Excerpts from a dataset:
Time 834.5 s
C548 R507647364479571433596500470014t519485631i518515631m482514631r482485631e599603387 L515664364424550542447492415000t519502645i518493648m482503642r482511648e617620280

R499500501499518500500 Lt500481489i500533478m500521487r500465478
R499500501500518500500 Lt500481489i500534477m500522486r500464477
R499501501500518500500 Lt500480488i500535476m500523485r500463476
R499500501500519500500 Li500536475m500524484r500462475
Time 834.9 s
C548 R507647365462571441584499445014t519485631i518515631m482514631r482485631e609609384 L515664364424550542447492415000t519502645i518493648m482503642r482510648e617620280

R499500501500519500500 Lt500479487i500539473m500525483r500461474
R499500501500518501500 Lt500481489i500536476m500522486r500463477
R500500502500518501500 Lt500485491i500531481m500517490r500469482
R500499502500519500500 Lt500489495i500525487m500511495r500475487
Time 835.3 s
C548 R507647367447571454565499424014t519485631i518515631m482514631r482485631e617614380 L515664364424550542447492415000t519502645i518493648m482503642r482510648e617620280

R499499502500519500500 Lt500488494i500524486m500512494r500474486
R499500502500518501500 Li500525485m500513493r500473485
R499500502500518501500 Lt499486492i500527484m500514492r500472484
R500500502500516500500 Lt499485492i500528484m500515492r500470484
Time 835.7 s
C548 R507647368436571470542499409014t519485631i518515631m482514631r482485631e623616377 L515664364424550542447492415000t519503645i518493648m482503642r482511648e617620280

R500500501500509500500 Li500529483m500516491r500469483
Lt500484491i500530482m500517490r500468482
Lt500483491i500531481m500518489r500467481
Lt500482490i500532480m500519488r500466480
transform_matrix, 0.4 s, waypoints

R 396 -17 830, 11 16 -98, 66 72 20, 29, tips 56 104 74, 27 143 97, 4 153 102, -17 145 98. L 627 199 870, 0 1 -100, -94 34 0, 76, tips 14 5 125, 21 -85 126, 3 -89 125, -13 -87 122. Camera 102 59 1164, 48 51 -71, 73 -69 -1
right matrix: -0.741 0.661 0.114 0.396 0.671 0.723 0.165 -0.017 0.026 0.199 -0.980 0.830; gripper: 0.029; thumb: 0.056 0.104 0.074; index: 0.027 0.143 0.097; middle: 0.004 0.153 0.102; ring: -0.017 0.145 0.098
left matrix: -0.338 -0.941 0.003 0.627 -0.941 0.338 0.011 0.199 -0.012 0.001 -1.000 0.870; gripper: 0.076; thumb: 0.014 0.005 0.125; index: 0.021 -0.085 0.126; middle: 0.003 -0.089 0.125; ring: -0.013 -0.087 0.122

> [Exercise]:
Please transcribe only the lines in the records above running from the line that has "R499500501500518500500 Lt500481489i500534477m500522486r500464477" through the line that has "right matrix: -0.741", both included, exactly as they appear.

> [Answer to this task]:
R499500501500518500500 Lt500481489i500534477m500522486r500464477
R499501501500518500500 Lt500480488i500535476m500523485r500463476
R499500501500519500500 Li500536475m500524484r500462475
Time 834.9 s
C548 R507647365462571441584499445014t519485631i518515631m482514631r482485631e609609384 L515664364424550542447492415000t519502645i518493648m482503642r482510648e617620280

R499500501500519500500 Lt500479487i500539473m500525483r500461474
R499500501500518501500 Lt500481489i500536476m500522486r500463477
R500500502500518501500 Lt500485491i500531481m500517490r500469482
R500499502500519500500 Lt500489495i500525487m500511495r500475487
Time 835.3 s
C548 R507647367447571454565499424014t519485631i518515631m482514631r482485631e617614380 L515664364424550542447492415000t519502645i518493648m482503642r482510648e617620280

R499499502500519500500 Lt500488494i500524486m500512494r500474486
R499500502500518501500 Li500525485m500513493r500473485
R499500502500518501500 Lt499486492i500527484m500514492r500472484
R500500502500516500500 Lt499485492i500528484m500515492r500470484
Time 835.7 s
C548 R507647368436571470542499409014t519485631i518515631m482514631r482485631e623616377 L515664364424550542447492415000t519503645i518493648m482503642r482511648e617620280

R500500501500509500500 Li500529483m500516491r500469483
Lt500484491i500530482m500517490r500468482
Lt500483491i500531481m500518489r500467481
Lt500482490i500532480m500519488r500466480
transform_matrix, 0.4 s, waypoints

R 396 -17 830, 11 16 -98, 66 72 20, 29, tips 56 104 74, 27 143 97, 4 153 102, -17 145 98. L 627 199 870, 0 1 -100, -94 34 0, 76, tips 14 5 125, 21 -85 126, 3 -89 125, -13 -87 122. Camera 102 59 1164, 48 51 -71, 73 -69 -1
right matrix: -0.741 0.661 0.114 0.396 0.671 0.723 0.165 -0.017 0.026 0.199 -0.980 0.830; gripper: 0.029; thumb: 0.056 0.104 0.074; index: 0.027 0.143 0.097; middle: 0.004 0.153 0.102; ring: -0.017 0.145 0.098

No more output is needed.